HepG2_barcodesPerInsert.png
Histogram of number of barcodes detected per CRS
HepG2_group_barcodesPerInsert_box.png
Boxplot of CRS normalized per insert, grouped by labels
Files for each replicate in each condidtion
HepG2_1_counts.tsv
mean ratio, log2 ratio, and observed barcodes per condidition for each replicate
HepG2_1_counts.tsv.gz
table of barcodes with DNA counts and RNA counts
HepG2_1_DNA_counts.tsv
table of barcodes with DNA counts
HepG2_1_DNA_raw_counts.tsv.gz
table of barcodes, UMI, and DNA counts raw
HepG2_1_DNA_filtered_counts.tsv.gz
table of barcodes, UMI, and DNA counts raw, filtered for barcodes of correct length
HepG2_1_RNA_counts.tsv
table of barcodes with RNA counts
HepG2_1_RNA_raw_counts.tsv.gz
table of barcodes, UMI, and RNA counts raw
HepG2_1_RNA_filtered_counts.tsv.gz
table of barcodes, UMI, and DNA counts raw, filtered for barcodes of correct length

Saturation mutagenesis

_images/SaturationMut.png
Input files
Variant-BC Assignments

The assignment file contains the variants, assigned to each barcode.
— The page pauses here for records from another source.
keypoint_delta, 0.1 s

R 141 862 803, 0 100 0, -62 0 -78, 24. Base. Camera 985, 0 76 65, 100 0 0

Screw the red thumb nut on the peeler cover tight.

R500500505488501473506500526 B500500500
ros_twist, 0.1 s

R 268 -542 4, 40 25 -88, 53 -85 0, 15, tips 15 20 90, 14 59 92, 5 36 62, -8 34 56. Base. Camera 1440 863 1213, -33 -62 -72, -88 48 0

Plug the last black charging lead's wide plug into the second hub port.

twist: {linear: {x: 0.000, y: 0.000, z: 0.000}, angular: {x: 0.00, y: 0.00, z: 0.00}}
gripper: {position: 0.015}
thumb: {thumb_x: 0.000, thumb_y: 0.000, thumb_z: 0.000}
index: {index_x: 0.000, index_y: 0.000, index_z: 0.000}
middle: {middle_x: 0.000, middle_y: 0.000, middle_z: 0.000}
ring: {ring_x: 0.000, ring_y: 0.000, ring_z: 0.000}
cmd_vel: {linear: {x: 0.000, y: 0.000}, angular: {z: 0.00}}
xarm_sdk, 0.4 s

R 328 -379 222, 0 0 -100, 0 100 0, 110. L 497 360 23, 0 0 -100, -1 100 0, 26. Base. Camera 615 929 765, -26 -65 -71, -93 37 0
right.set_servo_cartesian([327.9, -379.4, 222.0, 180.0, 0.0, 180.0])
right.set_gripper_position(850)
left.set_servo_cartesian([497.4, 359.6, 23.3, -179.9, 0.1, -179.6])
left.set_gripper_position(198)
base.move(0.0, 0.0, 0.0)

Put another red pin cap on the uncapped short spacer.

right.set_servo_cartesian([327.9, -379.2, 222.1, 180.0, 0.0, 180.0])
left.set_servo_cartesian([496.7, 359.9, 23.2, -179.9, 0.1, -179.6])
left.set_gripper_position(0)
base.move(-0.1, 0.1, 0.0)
It can be gzipped and it is set through the option --assignment. Each row starts with one barcode, e.g. AAAAAACTAATACCA. The barcode is followed by multiple variants separated by a space. It can also be possible that a barcode has no variant. Then the barcode stands for the complete reference sequence. A variant has the format identifier:position:ref>alt, e.g. TERT:408:G>A. The identifier will be always the same and is use to mark the target of origin. Here the promoter TERT. The position is usually the position in the target transcript or any other coordinate system. ref is the reference base and alt the alternative base to the original target reference. Both can be a single or multiple nucleotide, e.g. TERT:75:GCCCC>GCCCCC is a valid variant and refers to an insertion of one C after position 79. For deletions a dot (.) can be used in the reference. So TERT:42:G>. is the deletion of the base G at position 42. It can also be written as TERT:41:TG>T.

Example file:

AAAAAACTAATACCA     IRF6:104:A>G IRF6:408:G>A
AAAAAAGCAGGAACA     IRF6:66:A>G IRF6:373:T>A
AAAAAAGCATTCTGT     IRF6:371:G>T IRF6:510:G>A IRF6:560:C>T
AAAAACACTACTGGT     IRF6:326:C>T IRF6:509:T>A
Experiment file

Experiment file list the condition(s), replicate(s) and corresponding count files of the analysis. It is comma separated (without spaces in between) and must be set via --e or --experiment-file.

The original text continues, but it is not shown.